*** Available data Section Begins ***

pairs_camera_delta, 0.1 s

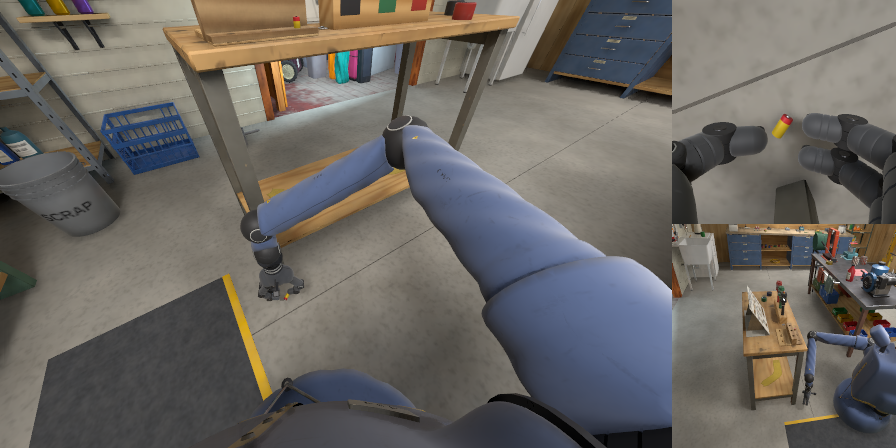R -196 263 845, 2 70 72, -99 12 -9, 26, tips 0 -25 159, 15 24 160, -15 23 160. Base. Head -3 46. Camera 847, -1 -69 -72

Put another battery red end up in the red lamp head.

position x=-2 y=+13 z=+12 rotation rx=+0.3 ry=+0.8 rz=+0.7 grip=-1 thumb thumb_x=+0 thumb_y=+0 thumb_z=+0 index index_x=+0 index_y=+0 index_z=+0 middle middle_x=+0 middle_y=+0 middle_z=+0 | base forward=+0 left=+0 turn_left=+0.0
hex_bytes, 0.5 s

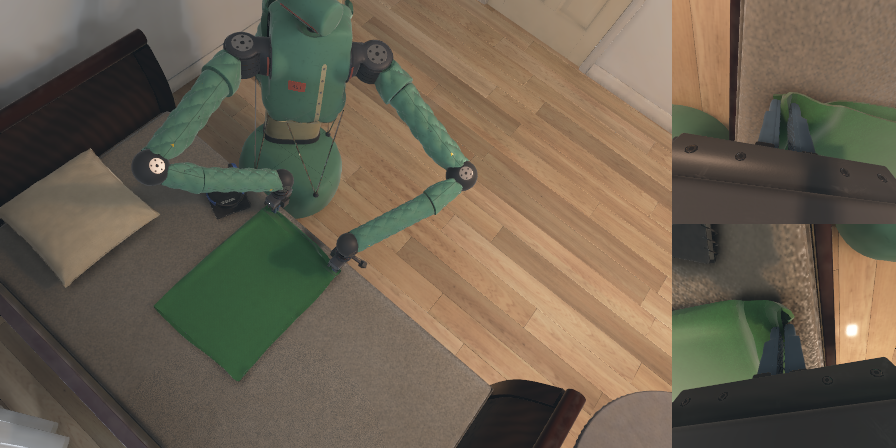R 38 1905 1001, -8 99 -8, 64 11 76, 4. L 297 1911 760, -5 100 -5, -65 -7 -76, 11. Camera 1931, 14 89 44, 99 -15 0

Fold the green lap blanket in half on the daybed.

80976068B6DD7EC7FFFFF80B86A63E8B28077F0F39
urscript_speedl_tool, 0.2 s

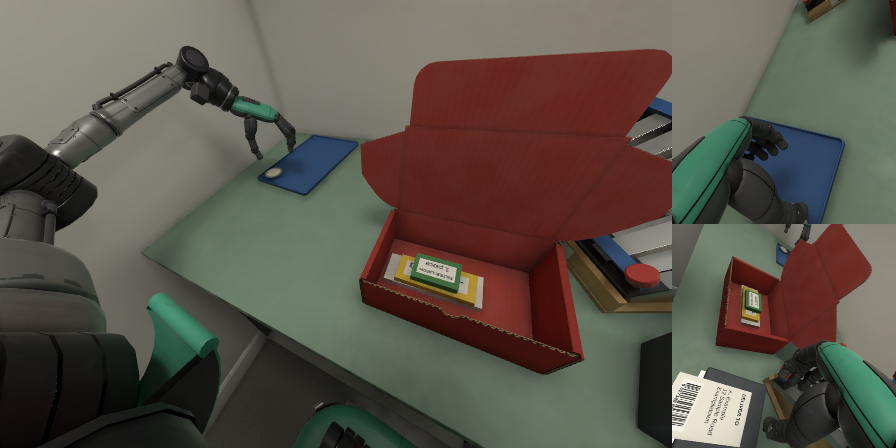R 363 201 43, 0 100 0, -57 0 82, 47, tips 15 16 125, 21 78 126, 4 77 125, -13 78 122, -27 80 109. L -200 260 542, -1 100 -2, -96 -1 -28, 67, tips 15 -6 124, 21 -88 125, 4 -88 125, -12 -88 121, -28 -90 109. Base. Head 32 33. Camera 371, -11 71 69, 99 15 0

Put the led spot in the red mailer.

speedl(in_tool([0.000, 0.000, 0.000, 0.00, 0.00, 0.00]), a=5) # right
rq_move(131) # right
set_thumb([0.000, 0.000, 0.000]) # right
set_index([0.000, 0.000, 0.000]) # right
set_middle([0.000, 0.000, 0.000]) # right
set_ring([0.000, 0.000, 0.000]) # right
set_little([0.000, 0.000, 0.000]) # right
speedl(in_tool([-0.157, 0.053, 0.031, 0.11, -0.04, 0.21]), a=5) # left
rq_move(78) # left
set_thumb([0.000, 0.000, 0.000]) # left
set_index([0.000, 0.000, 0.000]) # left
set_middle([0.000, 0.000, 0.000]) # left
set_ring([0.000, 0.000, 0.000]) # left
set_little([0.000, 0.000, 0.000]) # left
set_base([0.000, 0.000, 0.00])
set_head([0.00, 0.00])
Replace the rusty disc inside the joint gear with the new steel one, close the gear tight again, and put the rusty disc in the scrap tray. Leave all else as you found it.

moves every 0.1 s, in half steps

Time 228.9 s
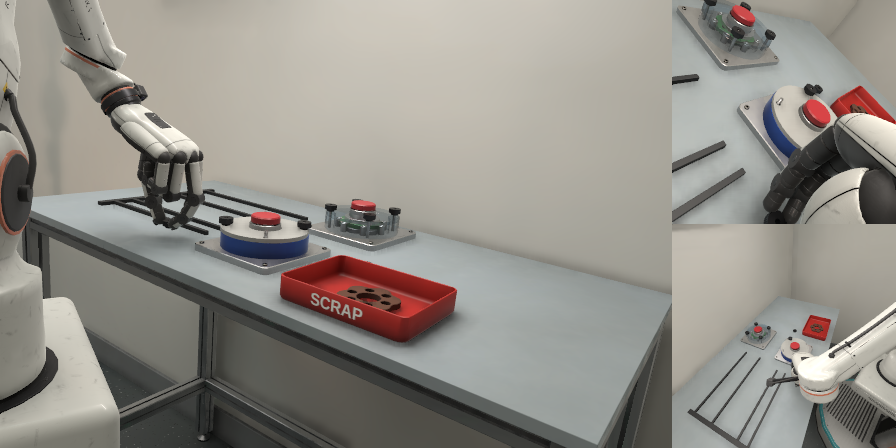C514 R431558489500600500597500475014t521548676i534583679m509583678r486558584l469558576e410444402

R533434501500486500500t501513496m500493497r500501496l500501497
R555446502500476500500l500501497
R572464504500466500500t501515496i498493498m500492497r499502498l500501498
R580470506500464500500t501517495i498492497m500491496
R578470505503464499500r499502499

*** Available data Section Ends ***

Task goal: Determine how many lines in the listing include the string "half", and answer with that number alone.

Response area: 2